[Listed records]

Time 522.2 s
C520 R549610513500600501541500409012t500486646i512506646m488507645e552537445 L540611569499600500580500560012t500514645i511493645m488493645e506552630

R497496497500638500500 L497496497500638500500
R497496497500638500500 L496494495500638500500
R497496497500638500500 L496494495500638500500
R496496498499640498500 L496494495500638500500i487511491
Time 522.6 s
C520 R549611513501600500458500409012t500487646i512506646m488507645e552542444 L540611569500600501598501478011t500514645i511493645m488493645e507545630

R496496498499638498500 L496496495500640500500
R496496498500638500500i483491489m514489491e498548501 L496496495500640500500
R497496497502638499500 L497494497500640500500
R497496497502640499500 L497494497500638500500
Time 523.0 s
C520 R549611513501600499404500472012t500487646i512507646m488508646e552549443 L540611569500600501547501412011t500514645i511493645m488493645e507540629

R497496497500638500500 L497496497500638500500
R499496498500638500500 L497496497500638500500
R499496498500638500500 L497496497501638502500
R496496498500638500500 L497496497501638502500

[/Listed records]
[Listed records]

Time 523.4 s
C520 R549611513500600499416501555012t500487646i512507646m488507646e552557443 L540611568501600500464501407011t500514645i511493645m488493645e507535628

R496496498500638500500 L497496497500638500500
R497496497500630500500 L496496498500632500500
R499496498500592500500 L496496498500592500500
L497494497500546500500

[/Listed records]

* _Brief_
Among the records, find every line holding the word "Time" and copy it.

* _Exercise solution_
Time 522.2 s
Time 522.6 s
Time 523.0 s
Time 523.4 s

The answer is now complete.